Regula Rytz, Co-Präsidentin der Allianz «für den geordneten Atomausstieg», Präsidentin Grüne Schweiz und Berner Nationalrätin.
Keystone

Frau Rytz, die BKW bereitet sich seit 2013 darauf vor, das AKW Mühleberg 2019 vom Netz zu nehmen. Ihre Initiative verlangt eine Abschaltung bereits 2017, ebenso für die beiden Reaktoren der Axpo in Beznau. Das geht doch zu schnell?Regula Rytz: Nein, abschalten und vom Netz nehmen kann man Atomkraftwerke jederzeit. Das muss so sein, für die Revisionen und insbesondere bei Störfällen oder wenn Sicherheitsauflagen nicht mehr erfüllt würden. So steht das AKW Beznau 1 wegen Sicherheitsfragen seit 18 Monaten still und kostet täglich eine Stange Geld. Nur mit der Initiative lässt sich verhindern, dass das älteste AKW der Welt wieder in Betrieb geht und unbefristet weiterläuft.

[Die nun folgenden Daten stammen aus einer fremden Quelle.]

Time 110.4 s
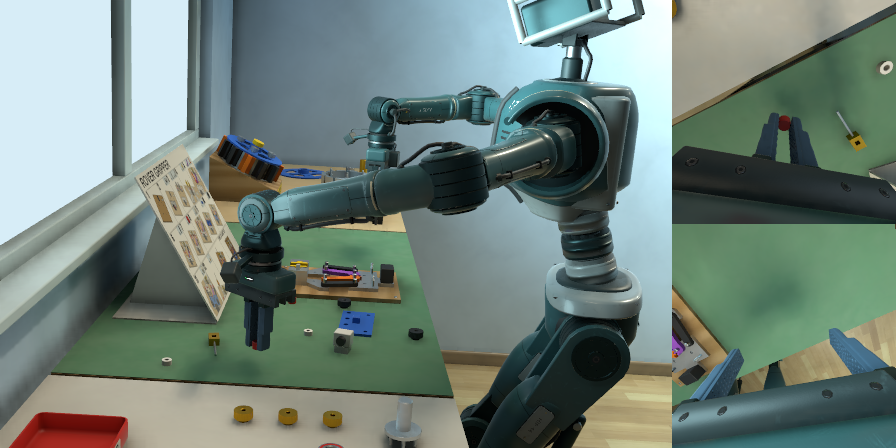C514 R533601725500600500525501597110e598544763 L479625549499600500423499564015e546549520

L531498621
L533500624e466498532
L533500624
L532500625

Was heisst für Sie «abschalten» genau?Man muss unterscheiden zwischen abschalten und stilllegen. Nach dem Abschalten dauert es schon nur fünf Jahre, bis die Brennstäbe abgekühlt sind. Danach beginnt der aufwendige Prozess des Rückbaus und der Endlagerung. Die Sicherheitsrisiken sind bis zum Schluss gross.

Diesen Nachbetrieb müssen der Bund und die Atomaufsichtsbehörde Ensi aber erst noch genehmigen respektive verfügen.Mit unserer Initiative wird in der Verfassung die Laufzeit der fünf Schweizer Atomkraftwerke auf fünfundvierzig Jahre beschränkt. Die konkrete Umsetzung liegt in den Händen der Verwaltung. Die AKW-Betreiber können allerdings gegen eine Verfügung klagen. So will es der Rechtsstaat.

Effektiv wird also wohl auch bei einem Ja zur Initiative kein AKW schon 2017 vom Netz gehen?Doch, natürlich. Leider hat es bisher nur die BKW begriffen, dass die Tage der Atomenergie gezählt sind und man lieber geplant als zu spät aussteigt.

Aber auch die BKW will Mühleberg erst 2019 abschalten.Weil die Sicherheit immer wieder neu beurteilt werden muss, ist selbst die bisherige Planung alles andere als gewiss. Es muss in jedem Fall möglich sein, die Stilllegung des Atomkraftwerks in Mühleberg um zwei Jahre zu beschleunigen.

Und wenn nicht?Mühleberg ist ein Sonderfall. Die BKW beschloss den Atomausstieg, nachdem wir unsere Initiative lanciert hatten. Wenn Bundesrätin Doris Leuthard und BKW-Chefin Suzanne Thoma einen Weg suchen würden, um die Vorarbeiten der BKW zeitlich zu berücksichtigen, würden wir sicher nicht aufschreien oder gar eine «Durchsetzungsinitiative» starten. Aber 2017 wäre der bessere Abschalttermin als 2019.